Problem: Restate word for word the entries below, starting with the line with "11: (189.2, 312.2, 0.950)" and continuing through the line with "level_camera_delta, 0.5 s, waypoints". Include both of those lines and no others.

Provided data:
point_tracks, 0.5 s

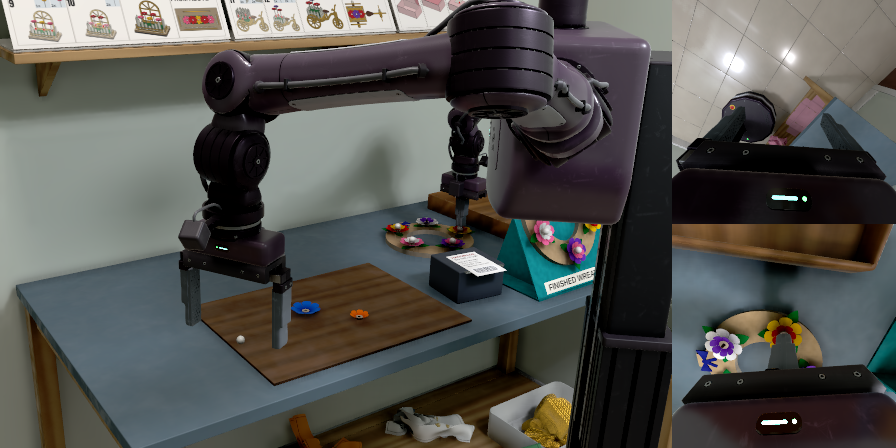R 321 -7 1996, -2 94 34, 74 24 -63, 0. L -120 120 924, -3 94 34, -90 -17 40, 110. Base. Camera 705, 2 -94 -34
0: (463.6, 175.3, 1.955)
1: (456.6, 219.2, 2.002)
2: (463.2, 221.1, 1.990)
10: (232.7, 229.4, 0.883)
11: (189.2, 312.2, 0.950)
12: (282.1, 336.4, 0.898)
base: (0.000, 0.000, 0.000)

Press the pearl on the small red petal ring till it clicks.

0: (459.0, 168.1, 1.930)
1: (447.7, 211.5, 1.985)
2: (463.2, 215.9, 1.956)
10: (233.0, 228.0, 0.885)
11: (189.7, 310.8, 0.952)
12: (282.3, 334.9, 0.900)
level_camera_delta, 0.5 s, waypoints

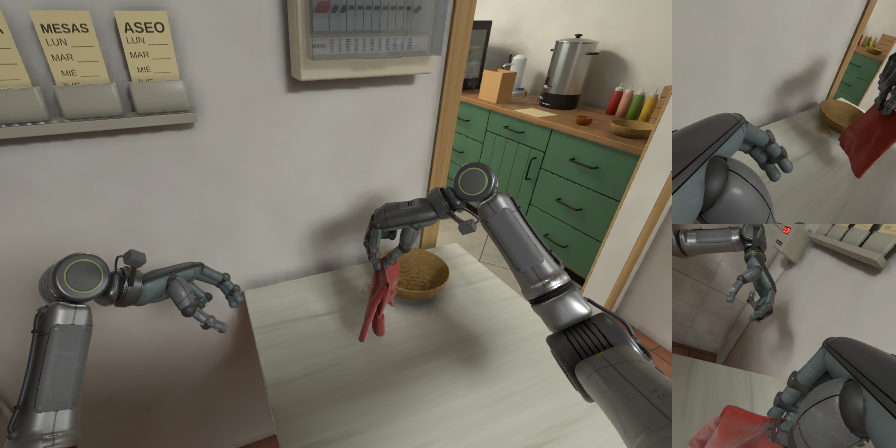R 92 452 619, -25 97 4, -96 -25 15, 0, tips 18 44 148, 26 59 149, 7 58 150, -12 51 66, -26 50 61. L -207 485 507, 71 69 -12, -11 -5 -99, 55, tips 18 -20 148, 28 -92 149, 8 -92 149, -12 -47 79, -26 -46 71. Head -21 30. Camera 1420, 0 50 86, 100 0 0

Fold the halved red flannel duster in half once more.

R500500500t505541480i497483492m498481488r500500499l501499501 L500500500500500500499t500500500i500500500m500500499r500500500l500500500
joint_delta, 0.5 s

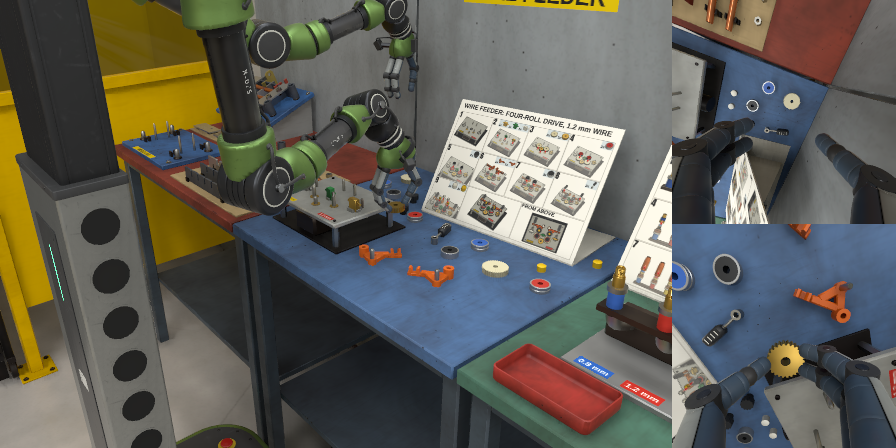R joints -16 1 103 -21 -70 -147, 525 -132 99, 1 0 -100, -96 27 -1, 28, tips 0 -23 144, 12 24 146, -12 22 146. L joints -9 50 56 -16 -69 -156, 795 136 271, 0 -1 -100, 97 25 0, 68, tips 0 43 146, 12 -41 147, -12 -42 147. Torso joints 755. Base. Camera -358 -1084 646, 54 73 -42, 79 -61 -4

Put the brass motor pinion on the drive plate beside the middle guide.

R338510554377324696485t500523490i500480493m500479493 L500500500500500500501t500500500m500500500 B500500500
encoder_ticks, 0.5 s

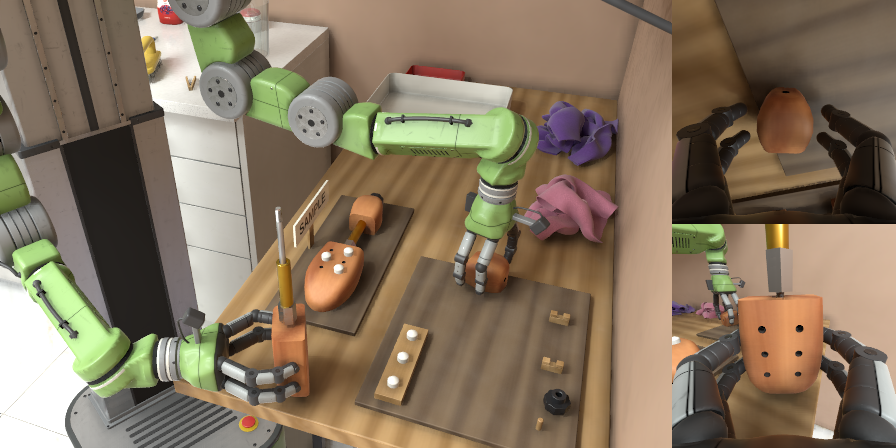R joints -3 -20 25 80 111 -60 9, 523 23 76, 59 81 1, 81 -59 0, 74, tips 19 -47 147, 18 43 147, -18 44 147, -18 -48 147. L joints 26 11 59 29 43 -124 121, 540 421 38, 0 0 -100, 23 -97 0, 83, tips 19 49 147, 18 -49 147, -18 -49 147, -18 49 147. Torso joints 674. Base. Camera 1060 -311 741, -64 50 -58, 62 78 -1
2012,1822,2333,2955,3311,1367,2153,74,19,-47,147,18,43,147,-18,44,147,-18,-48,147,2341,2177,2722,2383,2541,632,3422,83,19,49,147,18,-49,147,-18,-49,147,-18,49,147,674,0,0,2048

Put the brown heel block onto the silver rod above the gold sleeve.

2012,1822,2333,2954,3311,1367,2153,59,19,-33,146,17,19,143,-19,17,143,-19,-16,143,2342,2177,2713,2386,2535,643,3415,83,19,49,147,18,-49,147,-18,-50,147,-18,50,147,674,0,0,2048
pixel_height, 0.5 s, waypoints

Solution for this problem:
11: (189.2, 312.2, 0.950)
12: (282.1, 336.4, 0.898)
base: (0.000, 0.000, 0.000)

Press the pearl on the small red petal ring till it clicks.

0: (459.0, 168.1, 1.930)
1: (447.7, 211.5, 1.985)
2: (463.2, 215.9, 1.956)
10: (233.0, 228.0, 0.885)
11: (189.7, 310.8, 0.952)
12: (282.3, 334.9, 0.900)
level_camera_delta, 0.5 s, waypoints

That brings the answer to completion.